Es por eso que el caso Byron vulneró códigos éticos y culturales dentro de la empresa; y dejó al descubierto una ola de cinismo interno y una crisis de liderazgo. Porque cuando los directivos fallan en su ejemplo, el mensaje que se transmite es uno de doble discurso y de desdén hacia los propios valores que se promueven en la empresa. Claro está, esto puede tener un precio interno también: baja la motivación, se erosiona el compromiso, aumenta la rotación de personal y se debilita el sentido de pertenencia. Por eso, no es el romance lo que escandaliza, es la incoherencia. Es el decir una cosa y hacer otra.

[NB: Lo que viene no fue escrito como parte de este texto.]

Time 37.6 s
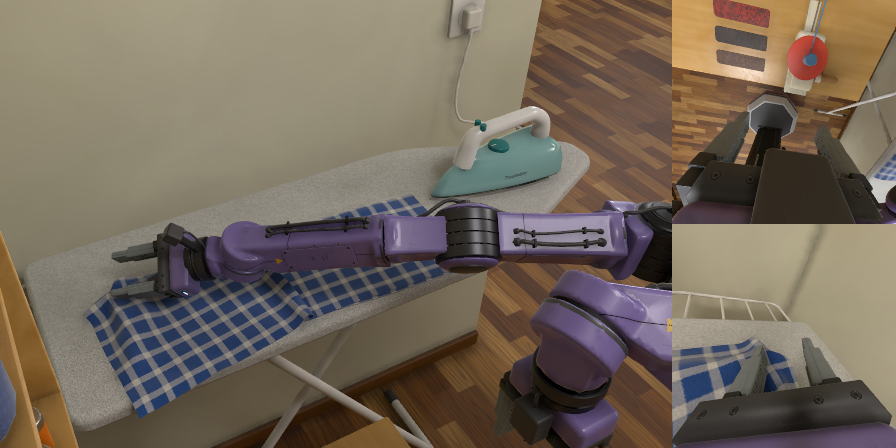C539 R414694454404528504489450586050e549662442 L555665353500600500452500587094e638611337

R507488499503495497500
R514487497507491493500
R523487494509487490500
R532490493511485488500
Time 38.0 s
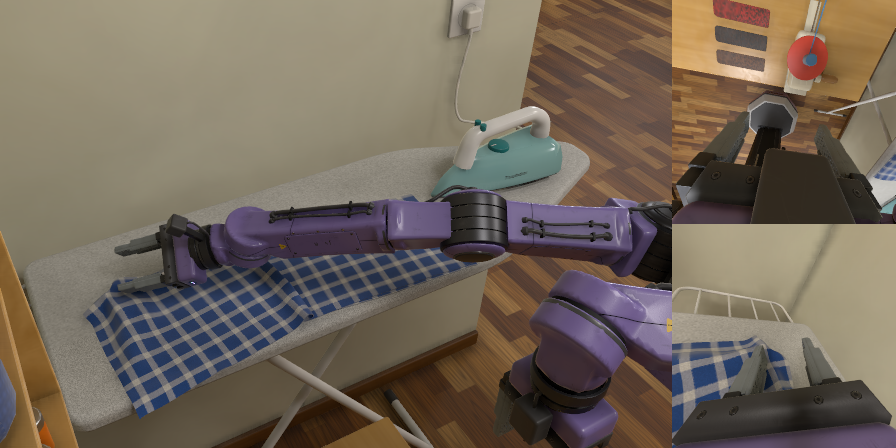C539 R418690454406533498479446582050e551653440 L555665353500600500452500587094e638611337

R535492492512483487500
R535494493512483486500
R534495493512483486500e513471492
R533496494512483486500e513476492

La imagen pública de un líder es compartida. Se filtra inevitablemente hacia el equipo, hacia la percepción de las audiencias y hacia la forma en la que la marca se posiciona en el mercado. Una imagen desalineada, aunque sea por una situación personal, puede hacer que, por ejemplo, un inversionista piense dos veces antes de apostar por la empresa, o que un cliente se replantee su lealtad o que un colaborador empiece a buscar otras opciones porque la marca ha perdido su confianza.

Ahora, un dato interesantísimo es que, según un estudio de Deloitte, el 87% de las compañías reconoce que su reputación es su activo más valioso, pero sólo el 19% ha implementado un plan de gestión de crisis para protegerla. Sí las empresas entienden esto y desarrollan protocolos de respuesta inmediata, comités de crisis y voceros entrenados, no porque esperen equivocarse, sino porque saben que, en algún momento, alguien dentro de la organización lo hará y deben proteger a la empresa, en ese momento, lo que importará no será el error, sino la respuesta.

Al final, lo que Astronomer vivió fue sumamente interesante. Con la renuncia de Byron, la respuesta de su sucesor, Pete DeJoy, fue clave: asumió el momento como una oportunidad de aprendizaje y visibilidad, sin ocultar la dificultad del proceso; porque una crisis como esta sin duda pondrá a prueba la fortaleza del tejido organizacional. Recordemos que la imagen pública es una extensión del ser, una que oscila entre lo que somos y lo que representamos, por eso, la congruencia es una necesidad ética, estratégica y empresarial.